Berlin’den İstanbul’a Avrupa metrosu
Gerçi rahmetli Özal, “Bu demiryolu dediğin komünist işidir; nerede inip bindiğinizi kontrol etmek için Sovyetler’de gelişmiştir. Demokrasiyle bağdaşmaz.
Bizim daha fazla otoyol yapıp özgürleşmemiz lazım” demeye getirip, dünyanın ‘denizde biten’ tek otoyolu denen İzmir-Çeşme’yi olmadık paralara yaptırarak başlamıştı işe. “Demir ağlarla ördük anayurdu dört baştan” diyen 10. Yıl Marşı’nın verdiği coşkuyu böylece boynu bükük bırakırken, demiryollarını kaderine terk etmişti.

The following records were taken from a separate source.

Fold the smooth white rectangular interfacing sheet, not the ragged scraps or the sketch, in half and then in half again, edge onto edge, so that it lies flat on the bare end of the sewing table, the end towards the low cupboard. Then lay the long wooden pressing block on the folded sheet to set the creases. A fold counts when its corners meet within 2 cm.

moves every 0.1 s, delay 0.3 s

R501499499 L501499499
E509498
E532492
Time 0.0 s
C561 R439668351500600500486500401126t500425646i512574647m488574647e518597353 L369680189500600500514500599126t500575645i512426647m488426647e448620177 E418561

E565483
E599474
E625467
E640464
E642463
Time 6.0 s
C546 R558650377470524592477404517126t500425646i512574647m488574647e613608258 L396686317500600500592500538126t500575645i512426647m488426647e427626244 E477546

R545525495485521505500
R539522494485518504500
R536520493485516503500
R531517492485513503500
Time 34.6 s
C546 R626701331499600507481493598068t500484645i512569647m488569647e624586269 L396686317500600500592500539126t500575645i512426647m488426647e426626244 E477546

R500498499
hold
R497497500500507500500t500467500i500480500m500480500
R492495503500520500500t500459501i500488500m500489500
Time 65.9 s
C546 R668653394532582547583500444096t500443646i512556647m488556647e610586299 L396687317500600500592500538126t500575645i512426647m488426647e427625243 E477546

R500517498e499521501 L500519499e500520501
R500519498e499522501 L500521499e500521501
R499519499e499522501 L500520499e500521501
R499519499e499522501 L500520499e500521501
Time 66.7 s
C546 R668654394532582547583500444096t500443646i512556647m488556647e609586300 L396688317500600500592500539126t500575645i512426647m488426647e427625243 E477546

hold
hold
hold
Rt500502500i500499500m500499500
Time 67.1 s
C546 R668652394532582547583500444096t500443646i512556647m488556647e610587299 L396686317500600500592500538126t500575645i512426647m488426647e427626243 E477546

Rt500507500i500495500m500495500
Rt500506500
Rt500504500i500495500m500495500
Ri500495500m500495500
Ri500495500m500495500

Kazın ayağının hiç de Özal’ın dediği gibi olmadığını, 90’ların sonunda Amtrak demiryollarının mis gibi trenleriyle koca ABD’yi bir aylık sınırsız paso ile (Avrupa’daki Intrerrail’ın muadili) köşe bucak dolaştığımda anlamıştım: Tavanı cam kaplı vagonda gece yıldızları, gündüz Pacific Highway’e paralel okyanusu seyre dalmak dahil… Velhasıl biri diğerine engel değildi. Otoyol da lazımdı, hızlı tren de. Şu günlerde hızı trenlerle “Avrupa metrosu” öneren ve hararetle tartışılan bir projeyi okurken, anıların tozlu raflarına dokundum. Kopenhag merkezli düşünce kuruluşu “21st Europe”nın Starline projesi, Bretix’in fitilini ateşlediği parçalanmanın daha da büyümesinden korkulan dönemde Avrupa’yı “demiryolları ile birleştirmek” hevesinde.
Berlin’den İstanbul’a metro
2040 yılına kadar yeni bir raylı sistem kurma projesi bu. “Saatte 300-400 km yapan trenlerle, mevcut karayolu ve demiryolu ulaşımına kıyasla yüzde 30 daha hızlı varırız” diyorlar.Avrupa ülkelerindeki 39 destinasyonu birbirine bağlayacak, hatta Türkiye, İngiltere ve Ukrayna’ya da ulaşacak bir hayal bu. Mesela Helsinki’den Berlin’e şu anda tam bir gün yiyen aktarmalı tren yolculuğunu beş saate indirecek. Ayrıca trenlerin Avrupa’nın hava kirliliğini hafifletmesi umuluyor. Uzmanlar, “Uçaklara kıyasen yüksek hızlı trenler yüzde 90 kadar daha az CO2 emisyonuna neden oluyor” diyor. Zira Fransa ve Avusturya gibi ülkeler, demiryolu alternatiflerinin olduğu yerlerde kısa mesafeli uçuşları bu yüzden kısıtlamaya başladı bile.
Hayallere ray döşemek mi?
Projede hedef 2040. Ama savunma için Avrupa’nın hiç hesapta olmayan trilyonlar harcamaya karar verdiği bir dönemde bu metro hayaline kamudan para gelir mi, muamma. Avrupa bir yandan bölünüp parçalanma sinyalleri vermeye devam ederken, birileri de “nasıl birleştiririz” diye kafa yoruyor. ‘Avrupa metrosu’ bu ikinci eğilimin iddialı bir sembolü. Yaşlı kıtanın puslu geleceği için bu tür projeler yalnızca ray döşemekle kalmıyor; hayal kurmak için de bir hat inşa ediyor. Her köşesinde kendi meşrebince kabusu yaşamaya devam eden dünyada böyle hayallere ihtiyaç var.